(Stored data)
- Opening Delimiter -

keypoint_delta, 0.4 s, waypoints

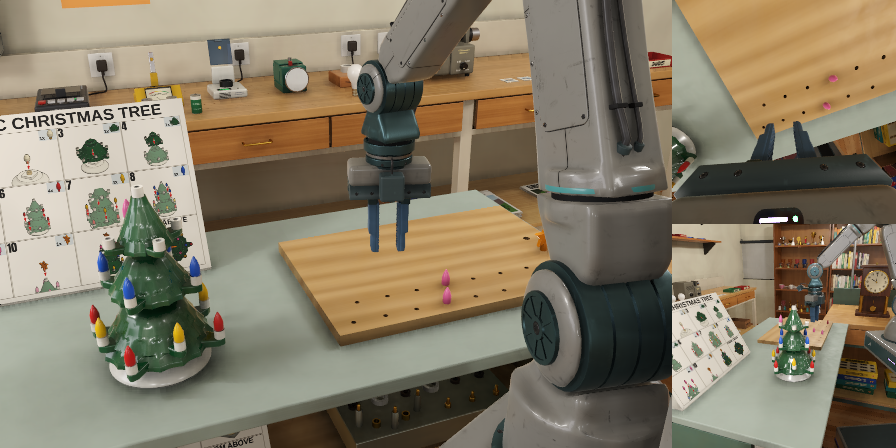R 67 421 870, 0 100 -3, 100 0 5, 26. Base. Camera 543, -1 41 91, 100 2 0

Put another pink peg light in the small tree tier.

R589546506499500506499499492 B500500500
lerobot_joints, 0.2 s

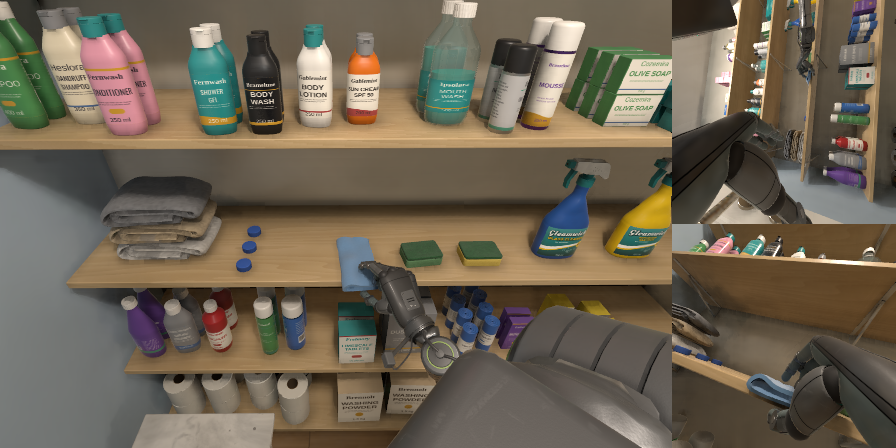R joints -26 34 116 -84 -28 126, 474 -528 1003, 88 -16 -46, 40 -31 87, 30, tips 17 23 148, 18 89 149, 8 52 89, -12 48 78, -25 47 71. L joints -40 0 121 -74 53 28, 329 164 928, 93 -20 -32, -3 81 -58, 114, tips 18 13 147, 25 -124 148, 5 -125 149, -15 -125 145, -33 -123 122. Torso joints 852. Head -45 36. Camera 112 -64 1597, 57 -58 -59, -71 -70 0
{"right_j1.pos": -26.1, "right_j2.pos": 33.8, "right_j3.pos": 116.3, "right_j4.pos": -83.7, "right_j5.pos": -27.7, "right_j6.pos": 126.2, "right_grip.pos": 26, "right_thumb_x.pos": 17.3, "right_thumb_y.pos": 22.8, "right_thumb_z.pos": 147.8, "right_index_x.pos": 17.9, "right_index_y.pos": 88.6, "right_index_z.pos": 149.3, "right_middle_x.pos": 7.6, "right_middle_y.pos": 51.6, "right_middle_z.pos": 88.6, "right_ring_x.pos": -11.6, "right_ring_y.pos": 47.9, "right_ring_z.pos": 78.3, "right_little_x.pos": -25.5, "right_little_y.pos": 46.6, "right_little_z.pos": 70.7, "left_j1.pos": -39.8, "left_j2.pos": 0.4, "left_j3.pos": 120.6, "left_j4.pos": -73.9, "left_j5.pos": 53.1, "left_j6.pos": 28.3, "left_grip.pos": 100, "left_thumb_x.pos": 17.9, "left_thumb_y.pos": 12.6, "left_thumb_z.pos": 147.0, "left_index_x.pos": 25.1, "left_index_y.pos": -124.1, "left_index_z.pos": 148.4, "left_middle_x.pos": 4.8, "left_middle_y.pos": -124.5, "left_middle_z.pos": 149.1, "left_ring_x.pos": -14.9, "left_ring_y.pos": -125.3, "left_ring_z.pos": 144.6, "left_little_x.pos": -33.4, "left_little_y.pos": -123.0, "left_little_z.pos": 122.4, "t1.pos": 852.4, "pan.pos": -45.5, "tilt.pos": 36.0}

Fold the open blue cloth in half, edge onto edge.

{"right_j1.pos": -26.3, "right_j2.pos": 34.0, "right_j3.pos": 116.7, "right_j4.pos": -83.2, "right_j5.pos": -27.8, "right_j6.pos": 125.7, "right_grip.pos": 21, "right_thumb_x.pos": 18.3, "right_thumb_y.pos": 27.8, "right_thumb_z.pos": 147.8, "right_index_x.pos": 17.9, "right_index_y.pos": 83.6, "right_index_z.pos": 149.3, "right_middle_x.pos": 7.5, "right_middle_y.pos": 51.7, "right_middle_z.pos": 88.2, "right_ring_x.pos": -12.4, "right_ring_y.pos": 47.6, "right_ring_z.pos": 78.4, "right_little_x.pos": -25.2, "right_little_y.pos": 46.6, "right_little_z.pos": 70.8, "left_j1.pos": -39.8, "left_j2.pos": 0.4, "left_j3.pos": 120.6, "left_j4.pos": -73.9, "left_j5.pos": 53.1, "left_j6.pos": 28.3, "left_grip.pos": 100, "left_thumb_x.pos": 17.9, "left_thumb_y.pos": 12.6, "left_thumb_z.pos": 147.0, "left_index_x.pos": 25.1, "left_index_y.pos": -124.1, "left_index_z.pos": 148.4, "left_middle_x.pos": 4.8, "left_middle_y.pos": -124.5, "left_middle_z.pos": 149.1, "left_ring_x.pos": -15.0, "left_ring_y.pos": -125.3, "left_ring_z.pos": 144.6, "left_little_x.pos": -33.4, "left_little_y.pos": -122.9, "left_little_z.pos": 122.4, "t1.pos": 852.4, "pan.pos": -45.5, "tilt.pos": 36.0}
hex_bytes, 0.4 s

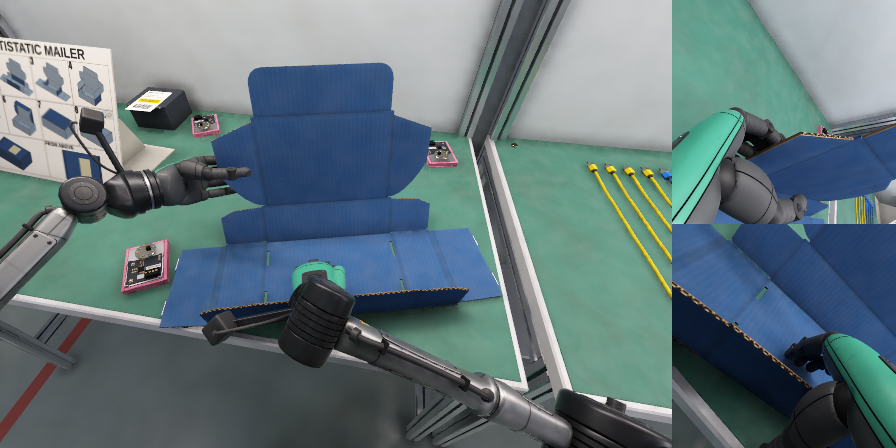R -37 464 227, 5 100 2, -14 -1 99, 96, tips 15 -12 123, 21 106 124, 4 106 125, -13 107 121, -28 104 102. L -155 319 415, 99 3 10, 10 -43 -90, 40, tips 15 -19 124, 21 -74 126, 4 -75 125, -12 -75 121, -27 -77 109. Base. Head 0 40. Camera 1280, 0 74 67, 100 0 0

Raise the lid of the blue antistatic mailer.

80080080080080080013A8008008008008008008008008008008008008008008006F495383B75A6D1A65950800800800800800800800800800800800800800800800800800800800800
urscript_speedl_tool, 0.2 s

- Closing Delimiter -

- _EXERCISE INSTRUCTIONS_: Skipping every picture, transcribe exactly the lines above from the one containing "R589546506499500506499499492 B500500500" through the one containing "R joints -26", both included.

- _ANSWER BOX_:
R589546506499500506499499492 B500500500
lerobot_joints, 0.2 s

R joints -26 34 116 -84 -28 126, 474 -528 1003, 88 -16 -46, 40 -31 87, 30, tips 17 23 148, 18 89 149, 8 52 89, -12 48 78, -25 47 71. L joints -40 0 121 -74 53 28, 329 164 928, 93 -20 -32, -3 81 -58, 114, tips 18 13 147, 25 -124 148, 5 -125 149, -15 -125 145, -33 -123 122. Torso joints 852. Head -45 36. Camera 112 -64 1597, 57 -58 -59, -71 -70 0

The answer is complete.